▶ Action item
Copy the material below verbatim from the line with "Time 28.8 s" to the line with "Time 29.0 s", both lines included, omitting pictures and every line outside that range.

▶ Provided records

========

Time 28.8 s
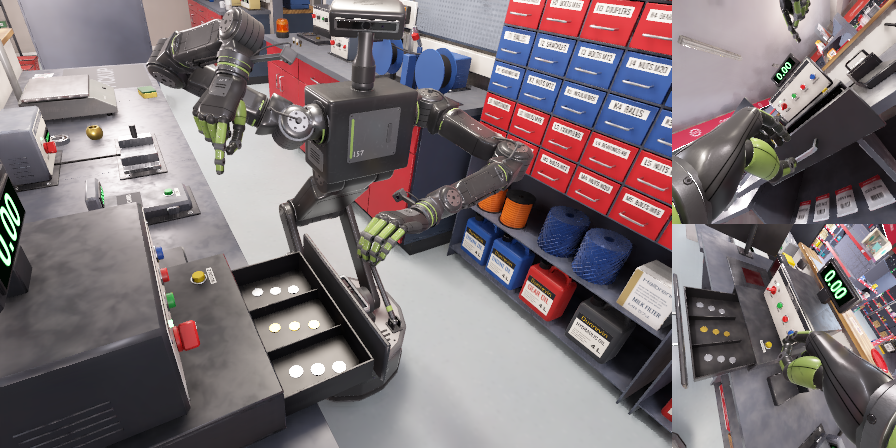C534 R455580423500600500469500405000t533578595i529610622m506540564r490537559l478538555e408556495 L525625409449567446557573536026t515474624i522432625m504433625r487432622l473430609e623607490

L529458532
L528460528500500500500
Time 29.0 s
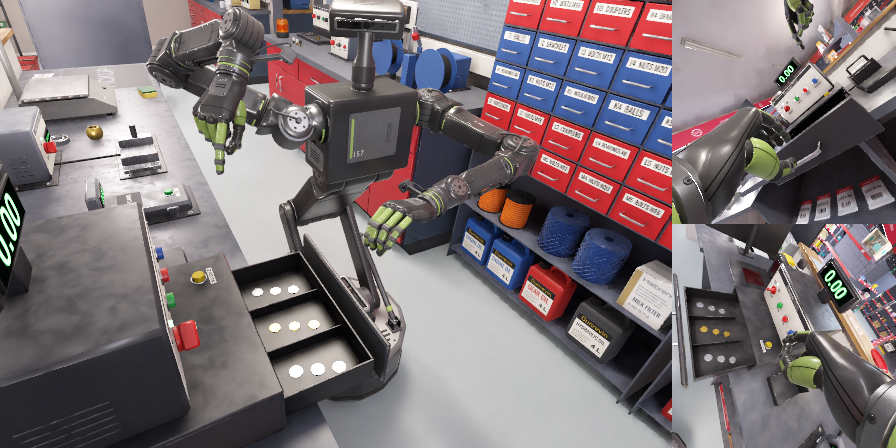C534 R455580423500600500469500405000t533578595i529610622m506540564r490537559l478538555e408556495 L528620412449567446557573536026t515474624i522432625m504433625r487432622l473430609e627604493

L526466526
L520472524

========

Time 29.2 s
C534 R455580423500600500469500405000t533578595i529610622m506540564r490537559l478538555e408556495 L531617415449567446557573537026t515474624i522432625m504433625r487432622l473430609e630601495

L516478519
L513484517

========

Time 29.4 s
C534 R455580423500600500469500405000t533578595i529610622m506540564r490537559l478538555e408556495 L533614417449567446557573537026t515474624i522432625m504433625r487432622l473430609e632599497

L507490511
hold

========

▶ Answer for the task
Time 28.8 s
C534 R455580423500600500469500405000t533578595i529610622m506540564r490537559l478538555e408556495 L525625409449567446557573536026t515474624i522432625m504433625r487432622l473430609e623607490

L529458532
L528460528500500500500
Time 29.0 s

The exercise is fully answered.